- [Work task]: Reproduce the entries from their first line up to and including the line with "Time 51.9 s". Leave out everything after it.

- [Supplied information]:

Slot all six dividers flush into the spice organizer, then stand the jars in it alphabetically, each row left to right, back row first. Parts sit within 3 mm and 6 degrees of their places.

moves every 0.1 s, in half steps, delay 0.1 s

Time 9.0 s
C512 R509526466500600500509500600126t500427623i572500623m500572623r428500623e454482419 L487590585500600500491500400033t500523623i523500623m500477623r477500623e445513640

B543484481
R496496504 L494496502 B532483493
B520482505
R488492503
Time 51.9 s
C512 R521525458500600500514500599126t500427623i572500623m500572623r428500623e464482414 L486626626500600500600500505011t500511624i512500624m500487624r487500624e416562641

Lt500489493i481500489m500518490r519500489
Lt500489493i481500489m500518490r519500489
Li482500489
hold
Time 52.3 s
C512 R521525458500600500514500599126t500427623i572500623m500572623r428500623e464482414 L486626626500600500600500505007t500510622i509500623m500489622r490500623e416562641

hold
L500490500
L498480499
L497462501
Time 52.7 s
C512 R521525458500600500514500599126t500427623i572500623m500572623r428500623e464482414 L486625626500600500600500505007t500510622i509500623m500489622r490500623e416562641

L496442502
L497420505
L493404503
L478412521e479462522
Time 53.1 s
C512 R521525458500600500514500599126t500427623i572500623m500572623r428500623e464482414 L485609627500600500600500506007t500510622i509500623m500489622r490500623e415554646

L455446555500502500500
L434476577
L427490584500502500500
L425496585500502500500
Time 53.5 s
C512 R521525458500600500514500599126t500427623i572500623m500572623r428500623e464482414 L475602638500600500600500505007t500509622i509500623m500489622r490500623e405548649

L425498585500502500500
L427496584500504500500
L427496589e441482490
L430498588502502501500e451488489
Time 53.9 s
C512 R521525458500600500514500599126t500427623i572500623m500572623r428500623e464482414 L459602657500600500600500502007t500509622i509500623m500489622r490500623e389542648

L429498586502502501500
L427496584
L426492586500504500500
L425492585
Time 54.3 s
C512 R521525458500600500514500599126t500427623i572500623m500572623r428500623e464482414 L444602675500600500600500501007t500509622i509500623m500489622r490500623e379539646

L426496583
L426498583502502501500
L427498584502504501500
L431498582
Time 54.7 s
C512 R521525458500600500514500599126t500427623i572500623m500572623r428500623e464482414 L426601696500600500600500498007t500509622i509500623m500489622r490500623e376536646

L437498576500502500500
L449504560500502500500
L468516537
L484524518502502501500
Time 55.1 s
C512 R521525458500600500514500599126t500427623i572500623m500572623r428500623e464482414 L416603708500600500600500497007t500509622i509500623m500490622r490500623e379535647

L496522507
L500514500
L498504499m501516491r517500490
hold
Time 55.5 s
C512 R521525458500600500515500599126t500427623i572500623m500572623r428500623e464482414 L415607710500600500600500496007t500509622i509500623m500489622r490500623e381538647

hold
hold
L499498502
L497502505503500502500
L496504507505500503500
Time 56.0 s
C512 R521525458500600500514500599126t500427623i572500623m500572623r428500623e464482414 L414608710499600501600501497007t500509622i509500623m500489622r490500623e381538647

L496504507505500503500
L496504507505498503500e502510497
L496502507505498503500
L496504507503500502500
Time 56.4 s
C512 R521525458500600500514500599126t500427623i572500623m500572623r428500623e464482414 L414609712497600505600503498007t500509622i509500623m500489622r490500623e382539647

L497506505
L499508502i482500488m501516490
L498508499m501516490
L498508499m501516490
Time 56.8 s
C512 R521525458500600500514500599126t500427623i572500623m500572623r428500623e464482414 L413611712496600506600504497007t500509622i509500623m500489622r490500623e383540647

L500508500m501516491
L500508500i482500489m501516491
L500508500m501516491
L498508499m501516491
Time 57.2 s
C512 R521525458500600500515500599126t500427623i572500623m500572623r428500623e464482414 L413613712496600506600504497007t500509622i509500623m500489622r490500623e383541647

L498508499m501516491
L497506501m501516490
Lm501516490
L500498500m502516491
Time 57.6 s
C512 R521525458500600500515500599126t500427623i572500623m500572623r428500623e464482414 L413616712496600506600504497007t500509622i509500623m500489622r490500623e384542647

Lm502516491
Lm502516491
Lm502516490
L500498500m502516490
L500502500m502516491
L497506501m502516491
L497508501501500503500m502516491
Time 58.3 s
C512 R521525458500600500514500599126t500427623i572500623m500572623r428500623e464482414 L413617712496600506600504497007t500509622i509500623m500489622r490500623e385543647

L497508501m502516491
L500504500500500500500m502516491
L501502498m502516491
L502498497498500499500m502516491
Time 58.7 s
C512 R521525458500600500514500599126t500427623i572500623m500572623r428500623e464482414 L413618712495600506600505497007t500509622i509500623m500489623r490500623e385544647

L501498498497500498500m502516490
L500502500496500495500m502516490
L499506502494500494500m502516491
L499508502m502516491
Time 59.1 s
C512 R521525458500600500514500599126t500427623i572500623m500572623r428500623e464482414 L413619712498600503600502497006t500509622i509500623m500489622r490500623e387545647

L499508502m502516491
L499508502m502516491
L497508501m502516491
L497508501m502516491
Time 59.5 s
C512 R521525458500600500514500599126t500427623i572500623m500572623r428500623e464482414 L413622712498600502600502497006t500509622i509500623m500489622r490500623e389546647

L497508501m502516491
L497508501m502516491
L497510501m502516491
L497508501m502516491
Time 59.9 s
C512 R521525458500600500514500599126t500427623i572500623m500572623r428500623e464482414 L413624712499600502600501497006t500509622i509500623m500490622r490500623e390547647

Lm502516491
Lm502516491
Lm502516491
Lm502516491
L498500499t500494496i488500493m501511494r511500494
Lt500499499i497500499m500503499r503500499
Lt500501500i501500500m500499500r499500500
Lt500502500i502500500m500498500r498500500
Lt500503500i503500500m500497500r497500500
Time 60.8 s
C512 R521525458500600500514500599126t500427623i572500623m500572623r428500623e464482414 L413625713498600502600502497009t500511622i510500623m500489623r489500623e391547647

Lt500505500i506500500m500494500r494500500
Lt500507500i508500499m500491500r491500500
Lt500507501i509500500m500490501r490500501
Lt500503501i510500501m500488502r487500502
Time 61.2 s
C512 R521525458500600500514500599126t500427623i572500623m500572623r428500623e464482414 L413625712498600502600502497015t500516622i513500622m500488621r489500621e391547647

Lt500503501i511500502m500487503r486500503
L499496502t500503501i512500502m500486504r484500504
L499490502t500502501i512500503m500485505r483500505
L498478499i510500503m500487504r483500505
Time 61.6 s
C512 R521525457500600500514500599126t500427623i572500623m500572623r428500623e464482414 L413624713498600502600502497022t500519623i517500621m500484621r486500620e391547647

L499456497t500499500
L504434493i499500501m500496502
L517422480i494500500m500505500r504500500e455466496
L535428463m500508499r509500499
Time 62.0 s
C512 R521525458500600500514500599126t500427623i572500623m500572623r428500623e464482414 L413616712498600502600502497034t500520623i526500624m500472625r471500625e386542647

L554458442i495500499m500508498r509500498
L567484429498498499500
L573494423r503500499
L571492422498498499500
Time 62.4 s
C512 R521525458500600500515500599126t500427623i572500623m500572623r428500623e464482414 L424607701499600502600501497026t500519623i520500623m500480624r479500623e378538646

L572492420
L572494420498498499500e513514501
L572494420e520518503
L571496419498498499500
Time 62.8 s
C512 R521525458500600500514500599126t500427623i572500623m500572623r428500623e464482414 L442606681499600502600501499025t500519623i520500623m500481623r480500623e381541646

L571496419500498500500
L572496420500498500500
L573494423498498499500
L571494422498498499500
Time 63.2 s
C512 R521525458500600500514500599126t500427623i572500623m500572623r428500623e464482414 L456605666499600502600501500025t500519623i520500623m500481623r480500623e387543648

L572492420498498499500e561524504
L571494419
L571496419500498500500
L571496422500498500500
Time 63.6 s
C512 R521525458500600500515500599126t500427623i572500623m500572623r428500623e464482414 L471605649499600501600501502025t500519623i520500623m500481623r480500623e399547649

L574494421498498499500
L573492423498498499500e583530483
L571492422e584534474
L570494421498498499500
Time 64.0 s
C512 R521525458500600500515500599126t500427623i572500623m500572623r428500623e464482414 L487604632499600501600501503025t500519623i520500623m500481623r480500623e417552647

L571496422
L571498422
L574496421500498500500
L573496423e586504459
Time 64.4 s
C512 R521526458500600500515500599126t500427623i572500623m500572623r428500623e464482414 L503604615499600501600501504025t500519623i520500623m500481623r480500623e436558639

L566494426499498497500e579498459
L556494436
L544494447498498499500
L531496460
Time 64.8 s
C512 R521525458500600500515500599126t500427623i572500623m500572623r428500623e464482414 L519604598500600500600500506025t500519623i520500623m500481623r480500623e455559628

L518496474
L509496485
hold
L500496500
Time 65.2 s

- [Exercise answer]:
Slot all six dividers flush into the spice organizer, then stand the jars in it alphabetically, each row left to right, back row first. Parts sit within 3 mm and 6 degrees of their places.

moves every 0.1 s, in half steps, delay 0.1 s

Time 9.0 s
C512 R509526466500600500509500600126t500427623i572500623m500572623r428500623e454482419 L487590585500600500491500400033t500523623i523500623m500477623r477500623e445513640

B543484481
R496496504 L494496502 B532483493
B520482505
R488492503
Time 51.9 s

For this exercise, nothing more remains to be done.